If A plus B equals FONDLE ME, ChuckyLove needed to say no more. Winkwink, nodnod, nudgenudge.
"A half-million dollars for a one-year exclusive contract," he waggled into the phone.
"What makes you think Jill would be interested in a porn film career?"
"She'd be a natural, better than Ashe ... Skye ... Jenna ... bigger than all of 'em."
"My guess is she's better right now than any of them will ever be, but I don't plan to share her."
"Oo-ee, you lucky dog, you! Talk it over with her."
"I can send her in and let her talk to you," I said. "Chuckles, did you ever see a woman bite the butt end o
ff a pool cue, chew it up and swallow it? That's what would happen to your porn studs."
CHAPTER TWENTY-NINE
"You sure you feel well enough to come back with me?"

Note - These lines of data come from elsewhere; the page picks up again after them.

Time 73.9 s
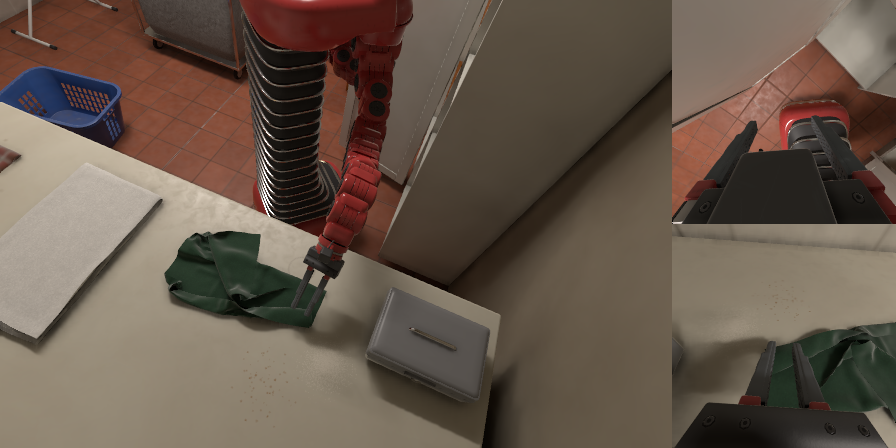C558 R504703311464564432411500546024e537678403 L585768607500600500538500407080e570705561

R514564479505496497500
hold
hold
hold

She nodded and grabbed my hand. We stood on the spot that took us ... back to the sycamore tree. Jill reached up and ripped off a twig. "I'm starved."
***
She spent the next two days with the piss-vial experts, who came to one conclusion: Winter is for humans.
"Essentially," she said, "I'm a plant form. I need more sunlight than you do."
I nodded. "So, do we move to Florida?"
"I'd still have to come back to Coffee Creek to access the ship."
Maybe I can bring in some ultraviolet lights and set them up around the house."
"Good idea."
"Why can't the ship just move?"
"We can change the orbit but we can't redirect the beam. There's a wobble in the atmosphere just above this town. We were days trying to find one with this climate. It's a complicated procedure, but in simple truth, there are only so many ways we can get onto the planet. It's like ... little holes we have to punch through the sky."
"So a full-scale invasion is out of the question?" I fingered my pizza and watched Jill spread soy sauce over her pine cone. It needed salt, she said.
"We can send anybody to Earth we want, but they have to access it through the portal. That's how Segoy plans to get here. Her ship will dock with ours and she'll access the portal that way."
"Can't you just send down a shuttle? Who's Segoy?"
"Shuttles are useless. Segoy is my daughter."
I spun the pizza around on the plate. A new wrinkle. "She was born before you left S8?"
"Jay, there is one thing you haven't grasped ... but it should have been obvious ... I've never been there."
"Why should that have been obvious? What the fuck does that mean, anyway?"
"I was born in space. I've lived my entire life on the ship. It's why I never talk about life at home. I never lived there. It took us years to get here and the ship left before I was born. Segoy was born in space."
"How long ago?"
"By your terms, two years ago."
"Segoy is two. How old are you?"
"Thirteen, fourteen ... something like that. Time doesn't matter. Years are not relevant, not in a time thread. I guess the best way to put it is ... in Klinger years.